Pair Corralation between Meridian Bhd and Mah Sing

Assuming the 90 days trading horizon Meridian Bhd is expected to generate 1.06 times less return on investment than Mah Sing. In addition to that, Meridian Bhd is 3.75 times more volatile than Mah Sing Group. It trades about 0.03 of its total potential returns per unit of risk. Mah Sing Group is currently generating about 0.14 per unit of volatility. If you would invest  75.00  in Mah Sing Group on September 2, 2024 and sell it today you would earn a total of  93.00  from holding Mah Sing Group or generate 124.0% return on investment over 90 days.
Time Period3 Months [change]
DirectionMoves Together 
StrengthInsignificant
Accuracy100.0%
ValuesDaily Returns

Meridian Bhd  vs.  Mah Sing Group

 Performance 
       Timeline  
Meridian Bhd 

Risk-Adjusted Performance

6 of 100

 
Weak
 
Strong
Modest
Compared to the overall equity markets, risk-adjusted returns on investments in Meridian Bhd are ranked lower than 6 (%) of all global equities and portfolios over the last 90 days. Despite quite conflicting basic indicators, Meridian Bhd disclosed solid returns over the last few months and may actually be approaching a breakup point.
Mah Sing Group 

Risk-Adjusted Performance

1 of 100

 
Weak
 
Strong
Weak
Compared to the overall equity markets, risk-adjusted returns on investments in Mah Sing Group are ranked lower than 1 (%) of all global equities and portfolios over the last 90 days. Despite quite persistent basic indicators, Mah Sing is not utilizing all of its potentials. The latest stock price mess, may contribute to short-term losses for the institutional investors.

Meridian Bhd and Mah Sing Volatility Contrast

   Predicted Return Density   
       Returns  

Pair Trading with Meridian Bhd and Mah Sing

The main advantage of trading using opposite Meridian Bhd and Mah Sing positions is that it hedges away some unsystematic risk.
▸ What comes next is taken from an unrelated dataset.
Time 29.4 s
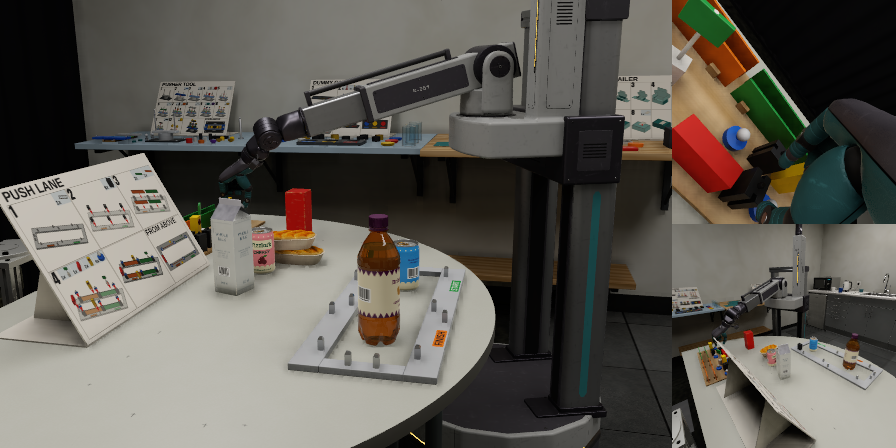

Because of two separate transactions, even if Meridian Bhd position performs unexpectedly, Mah Sing can make up some of the losses. Pair trading also minimizes risk from directional movements in the market. For example, if an entire industry or sector drops because of unexpected headlines, the short position in Mah Sing will offset losses from the drop in Mah Sing's long position.
The idea behind Meridian Bhd and Mah Sing Group pairs trading is to make the combined position market-neutral, meaning the overall market's direction will not affect its win or loss (or potential downside or upside). This can be achieved by designing a pairs trade with two highly correlated stocks or equities that operate in a similar space or sector, making it possible to obtain profits through simple and relatively low-risk investment.
Check out your portfolio center.
Note that this page's information should be used as a complementary analysis to find the right mix of equity instruments to add to your existing portfolios or create a brand new portfolio. You can also try the Portfolio Rebalancing module to analyze risk-adjusted returns against different time horizons to find asset-allocation targets.